The Cron is a Linux/Unix utility which allows you to schedule a specific scripts to be run at a specified time – a Cron job. This makes it a perfect tool for automation of maintenance- or synchronisation-scripts. Here I will share some of my experiences with Cron and how I use it.

Setting up a Cron job

The crontab

To setup up a Cron job you need to edit the crontab. That is where you specify which scripts to run and when. To edit the crontab for your current user, type this in your terminal:

crontab -e

This should open the crontab file for editing using nano.

On Linux systems you can set up a crontab for each user, which means you can have a personal crontab and use whatever system accounts are available for more general purposes. One of the benefits of using the system accounts is that the crontab will be available to other maintainers as well. To edit the crontab for the root user, type:

sudo crontab -e

To edit the crontab for a specific user, let's say deploy, use:

sudo -u deploy crontab -e

The cron jobs

In the crontab you can add as many cron jobs as you desire. A cron job is added as one-lines in the crontab and contains an expression and an command. The expression specifies how often the command should be repeated. The command is a command-line command to execute when the expression is met.
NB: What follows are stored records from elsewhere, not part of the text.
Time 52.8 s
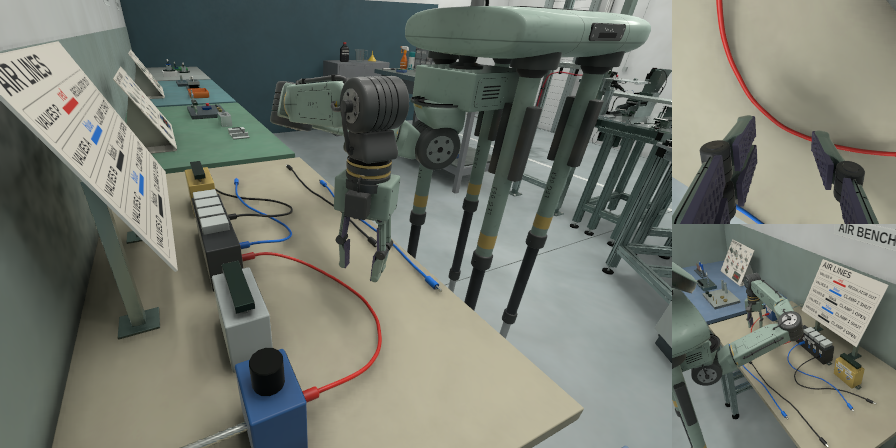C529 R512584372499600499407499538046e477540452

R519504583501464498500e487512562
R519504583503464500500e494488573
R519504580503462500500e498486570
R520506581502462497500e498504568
You can use any terminal command in a cron job.

It could look like this:

45 23 * * * wget http://parentnode.dk

In this case 45 23 * * * is the expression and wget http://parentnode.dk is the command. In effect it will perform a wget, fetching http://parentnode.dk every day at 23:45.

The expression details

The cron expression consists of 5 variables: Minute (m), Hour (h), Day of month (dom), Month (mon) and Day of week (dow) in that order. The * is used as wildcard in the expression and can be used for each variable, thus using * * * * * will effectively execute your command every minute around the clock.

Each variable can represent a range or frequency by using "/" (slash), "," (comma) or "-" (hyphen).

For example, to run a script at every 20 minutes from 10:00 to 10:59, effectively at 10:00, 10:20 and 10:40:

*/20 10 * * *

Every third hour:

0 */3 * * *

Every 10 minutes, from  4 to 6:59:

*/10 4-6 * * *

Every 30 minutes at 5, 7 and 9 on Fridays, effectively 5:00, 5:30, 7:00, 7:30 9:00 and 9:30:

*/30 5,7,9 * * 5

At 01:00 on the 7th every month:

0 1 7 * *

The command details

Any shell script can be executed as a cron command. Like creating a gzipped tar ball from your /srv/sites folder:

tar -czvf /backup/sites.tar.gz /srv/sites

If you want to perform some more complex task, like synchronising data with another host, you can also execute a custom shell script using the cron job.

In many cases my synchronisation tasks are already implemented in the the backend of my projects. This a nice because I can allow soft administrations to invoke the synchronisation manually via the backend as well as execute them via a cron job. I use wget for that requesting pages available on my webserver. It could look like this:

wget http://domain/some-page

If the task is extensive you might want to add the --timeout=0 parameter to the wget command to avoid wget timeouts. Like this:

wget http://domain/some-page --timeout=0

When setting up a cron job like that I recommend saving the output to make it easier to validate if the webserver execution went as planned later. It also gives you a kind of log of the operation. To do that add the --directory-prefix parameter to the wget command, like this: 

wget http://domain/some-page --directory-prefix=/srv/crons/project/some-page --timeout=0

This wget command requests the specified url and returns the content to a new file in /srv/crons/project/. Each cron execution will generate a new some-page file postfixed with an incrementing number, like some-page.1, some-page.2, etc. It also means you should probably clean up this folder once in a while.

If you are requesting a page which is protected by HTACCESS, remember to add the username and password to the wget command.

wget http://project-domain/some-page --http-user=#username# --http-password=#password#

That should allow the wget command to log in seamlessly.

The Cron log

As default the cron log is added to the /var/log/syslog. You can update the syslog configuration (/etc/rsyslog.d/50-default.conf), to enable a separate cron log. Remember to restart the syslog and cron services after updated the configuration file.

Cron permissions

You can specify cron permissions for different users, using /etc/cron.allow and /etc/cron.deny. These files may not exist on your system, but you can safely create them if you need to customise cron permissions. Also if your cron job isn't running, check these files to see if your user isn't allowed to run cron jobs.

How do I know if a cron job is running?

As long as a cron job is running you can see the process by using:

ps aux

This command will list all current processes and if your cron command is listed, the cron job is still running. 

To know if the cron job has been run, check the log file or in the case of a wget command, check the output file generated by wget.